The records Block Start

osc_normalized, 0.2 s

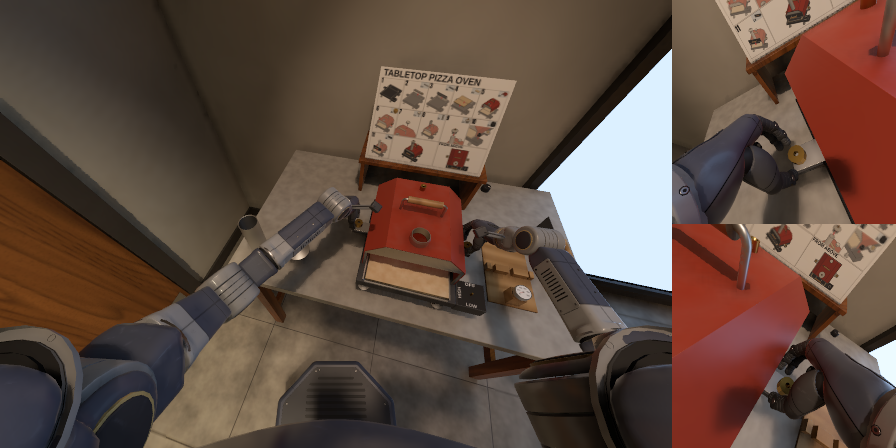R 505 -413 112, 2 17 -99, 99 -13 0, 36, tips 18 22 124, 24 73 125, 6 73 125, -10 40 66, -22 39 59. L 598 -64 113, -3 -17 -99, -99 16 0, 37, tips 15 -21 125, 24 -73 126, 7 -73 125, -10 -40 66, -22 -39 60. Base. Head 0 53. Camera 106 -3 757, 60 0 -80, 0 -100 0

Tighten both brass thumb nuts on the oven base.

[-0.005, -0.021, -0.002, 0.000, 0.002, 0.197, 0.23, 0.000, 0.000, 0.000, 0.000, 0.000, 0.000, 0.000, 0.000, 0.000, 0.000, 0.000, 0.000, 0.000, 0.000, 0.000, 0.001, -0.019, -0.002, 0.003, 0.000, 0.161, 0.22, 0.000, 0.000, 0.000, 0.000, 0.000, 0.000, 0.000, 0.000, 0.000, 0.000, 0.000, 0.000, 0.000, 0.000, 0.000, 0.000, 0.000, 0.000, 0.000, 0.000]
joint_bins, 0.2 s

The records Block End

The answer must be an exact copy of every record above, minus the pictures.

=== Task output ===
osc_normalized, 0.2 s

R 505 -413 112, 2 17 -99, 99 -13 0, 36, tips 18 22 124, 24 73 125, 6 73 125, -10 40 66, -22 39 59. L 598 -64 113, -3 -17 -99, -99 16 0, 37, tips 15 -21 125, 24 -73 126, 7 -73 125, -10 -40 66, -22 -39 60. Base. Head 0 53. Camera 106 -3 757, 60 0 -80, 0 -100 0

Tighten both brass thumb nuts on the oven base.

[-0.005, -0.021, -0.002, 0.000, 0.002, 0.197, 0.23, 0.000, 0.000, 0.000, 0.000, 0.000, 0.000, 0.000, 0.000, 0.000, 0.000, 0.000, 0.000, 0.000, 0.000, 0.000, 0.001, -0.019, -0.002, 0.003, 0.000, 0.161, 0.22, 0.000, 0.000, 0.000, 0.000, 0.000, 0.000, 0.000, 0.000, 0.000, 0.000, 0.000, 0.000, 0.000, 0.000, 0.000, 0.000, 0.000, 0.000, 0.000, 0.000]
joint_bins, 0.2 s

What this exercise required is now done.